1. The boat ride, with a sea based encounter it two. Then, arrival at the existing colony, where they get their orders. The party is basically meant to be Lewis and Clark; they are looking for a waterway west in the name of a gnomish shipping company. But they're also approached by a second company and offered more money if they also complete a second objective, which I've yet to determine. They follow the rivers west.
2. The party will be encouraged to explore a dungeon near where the Ohio river meets the mississippi (or in world, Couatl) river. It will be the reason the river is named such; its the tomb of a couatl. They also encounter the halflings for the first time.
3. The party explores the Poison Swamps in what we know as Florida.
4. The party must head north to Bear Lake (lake Michigan).
5. Final dungeon, and dealing with the halflings.

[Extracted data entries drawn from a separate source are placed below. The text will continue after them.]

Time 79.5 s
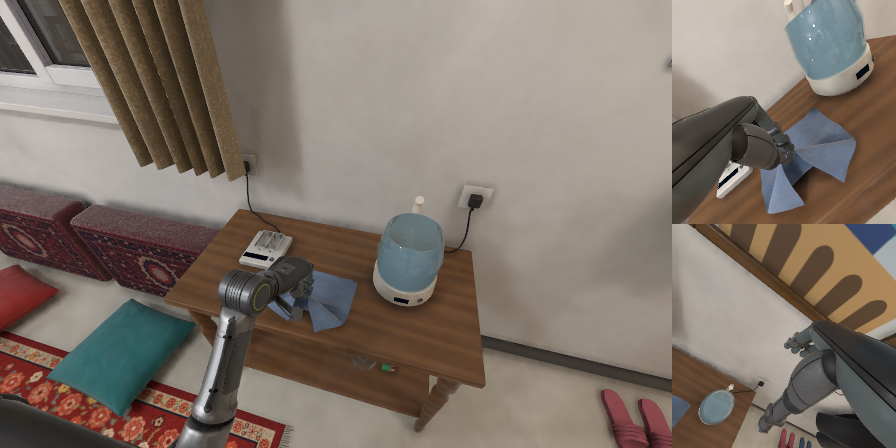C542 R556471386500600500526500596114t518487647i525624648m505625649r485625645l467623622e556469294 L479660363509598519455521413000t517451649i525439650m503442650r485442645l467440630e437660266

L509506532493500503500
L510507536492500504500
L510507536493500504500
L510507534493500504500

The idea is, the party is collecting items of some sort that, when used together, have a powerful effect.

But I love love love the suggestions of demon worship (which will be the halflings motivations, perhaps), a magical pool to help grow crops (I'd originally thought of looking for El Dorado, but scrapped that idea because I thought it would either be short, or would get repetitive), and intelligent dinosaurs. I always like a story with two unrelated villains; maybe some lizardfolk or yuan-ti with intelligent dinosaurs would spice it up a bit...
 

Okay, now you got your campaign synopsis, you now know what to detail and what to leave out. Since you're running E6, you can cap your campaign at 6th level and then begin the process for the next one by going in different directions, also move up the timeline too by a few years (or a century), so that the actions of the PC's in the first campaign influenced the course of history.